During the merging process, if the element at index i is less than or equal to the element at index j, it is copied to the merged array. However, if the element at index i is greater than the element at index j, it indicates that all remaining elements in the left subarray (from index i to mid) form inversions with the current element in the right subarray. The inversion count is updated accordingly.
After the merging process, any remaining elements from the left or right subarray are copied into the merged array, and the merged array is copied back to the original array. The inversion count is then returned.
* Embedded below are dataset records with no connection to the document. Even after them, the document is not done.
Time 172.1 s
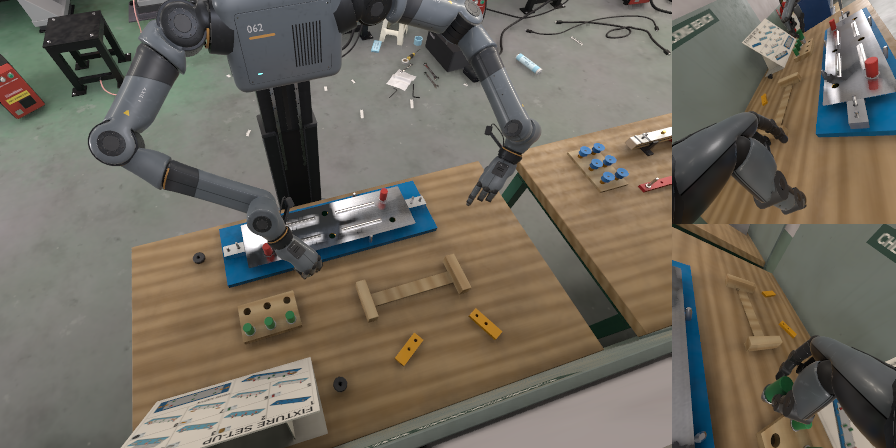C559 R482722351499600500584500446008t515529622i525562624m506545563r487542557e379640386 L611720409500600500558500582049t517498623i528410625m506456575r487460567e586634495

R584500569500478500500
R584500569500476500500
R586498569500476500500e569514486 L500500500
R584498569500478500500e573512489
The main method initializes an example array {8, 4, 2, 1} and a temporary array temp used during the merging process. The mergeSortAndCount method is called, and the total number of inversions is printed. For this input array, the output is Number of inversions: 6, as there are six pairs where a larger number precedes a smaller number.
3.1.2 Code Output
The code when executed give the following output:
Number of inversions: 6
4. Comparison
| Approach | Time Complexity | Space Complexity | Advantages | Disadvantages |
|---|---|---|---|---|
| Brute-Force | O(n2) | O(1) | Simple to implement | Inefficient for large arrays |
| Divide-And-Conquer | O(n log n) | O(n) | Efficient for large arrays, scales well | Requires additional space for temporary arrays |
5. Conclusion
Counting inversions in an array can be achieved using either a brute-force or an optimized approach. The brute-force method is straightforward but inefficient for large arrays, while the divide-and-conquer method is highly efficient and scales well. Use the optimized approach when dealing with large datasets to achieve better performance.